REPUBLIKA.CO.ID,JAKARTA--Plt. Direktur Penanggulangan Kemiskinan dan Pemberdayaan Masyarakat, Badan Perencanaan Pembangunan Nasional (Bappenas), Dinar Dana Kharisma, mengatakan penyandang disabilitas masih menghadapi tantangan di banyak sektor pembangunan. Memang menurut Dinar, di sebagian daerah sudah memiliki regulasi tentang Penyandang Disabilitas yang dapat menjadi acuan dalam penyusunan RAD PD. Namun, sebagian belum mengacu UU Penyandang Disabilitas, termasuk bagaimana mengintegrasikannya kedalam tujuh sasaran strategis yang ada di dalam RAD PD.
“Meskipun, masih ada tantangan lainnya, dicatat ada 23 persen penyandang disabilitas tidak mampu membaca dan menulis, perlunya intensifikasi pendidikan dasar dari PAUD dan TK. Sertifikasi dan peningkatan kapasitas tenaga pendidik terkait hak, kebutuhan dan kondisi penyandang Disabilitas, serta akses dan jangkauan SLB juga belum merata terutama di wilayah terpencil,” kata Dinar, saat berbicara dalam Semiloka untuk mengevaluasi implementasi Rencana Aksi Nasional Penyandang Disabilitas (RAN PD) dan situasi pemenuhan hak penyandang disabilitas di Indonesia, bersama Forum Masyarakat Pemantau untuk Indonesia Inklusif Disabilitas (FORMASI Disabilitas) di Jakarta, Kamis (21/12/2023).
Meski demikian, Dinar mencatat bahwa sudah ada praktik baik yang diinisiasi oleh Pemerintah. Seperti pada Sasaran Strategis enam terkait Pendidikan dan Keterampilan bagi Penyandang Disabilitas.
Di tahun 2023 ini, sudah ada kebijakan program bantuan inovasi pembelajaran dan teknologi untuk mahasiswa berkebutuhan khusus oleh Kemendikbud.
Deputi Bidang Kependudukan dan Ketenagakerjaan Bappenas, Maliki, menegaskan komitmen pemerintah dalam mendorong adanya implementasi pembangunan inklusif sebagaimana diamanatkan oleh Peraturan Pemerintah Nomor 70 Tahun 2019 dan Peraturan Menteri PPN/Kepala Bappenas Nomor 3/2021 melalui Rencana Aksi Nasional Penyandang Disabilitas (RAN PD).
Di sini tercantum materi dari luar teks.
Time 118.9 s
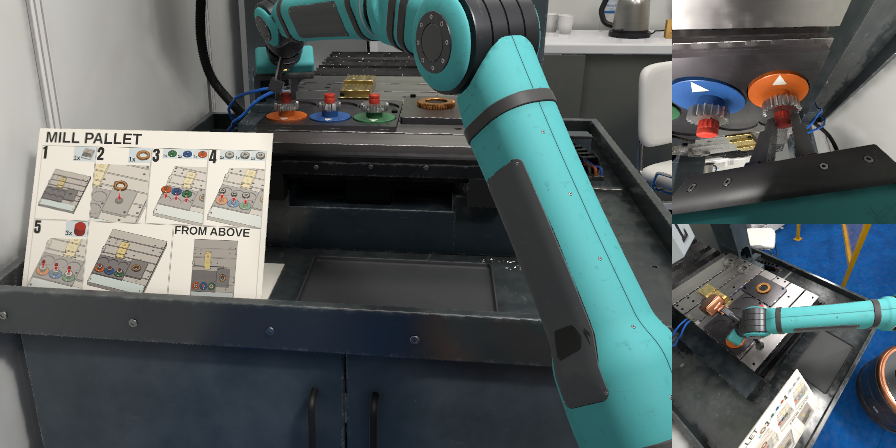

Menurut Maliki, pemerintah juga berupaya memastikan pemantauan dilakukan secara komprehensif, bersifat 360 derajat, obyektif, dan berbasis hak, proses pemantauan perlu dilakukan melalui koordinasi lintas sektor secara partisipatif, melibatkan mitra pembangunan dan penyandang disabilitas, baik secara langsung maupun melalui Organisasi Penyandang Disabilitas.
Maliki juga berharap pemantauan terus berkelanjutan, bukan hanya mendorong akuntabilitas, melainkan juga memaksimalkan partisipasi dalam setiap prosesnya, dan memastikan dampak positif yang benar-benar setara dalam pemenuhan hak dan penghormatan terhadap penyandang disabilitas.
“Pemahaman yang mendalam tentang kemajuan dan tantangan yang dihadapi, kolaborasi, dan semangat afirmatif merupakan kunci untuk mendukung keberhasilan dari rencana aksi nasional penyandang disabilitas ,” ucap Maliki.
Masih dalam forum yang sama, Eksekutif Nasional Formasi Disabilitas, Nur Syarif Ramadhan menjelaskan, catahu yang dihasilkan oleh FORMASI Disabilitas merupakan catahu kedua yang tahun ini juga menjadi rujukan dalam evaluasi pelaksanaan RAN PD.
“Tersusunnya Catahu ini merupakan buah kolaborasi anggota FORMASI Disabilitas di lima belas provinsi di Indonesia. Data sekunder seperti hasil penelitian pada sektor hak terkait juga menjadi bagian triangulasi dan pelengkap analisis yang sangat mendukung dalam mengkonfirmasi temuan Catahu.” kata Syarif.
Syarif mengapresiasi kolaborasi yang selama ini telah terjalin dengan bappenas dalam upaya pengarusutamaan isu disabilitas. Bagi Syarif, yang terpenting saat ini adalah bagaimana mendorong kementerian lain agar menjadikan isu disabilitas prioritas sebagaimana tanggungjawab mereka yang telah diamanahkan dalam tujuh sasaran strategis pada dokumen Rencana Aksi Nasional Penyandang Disabilitas.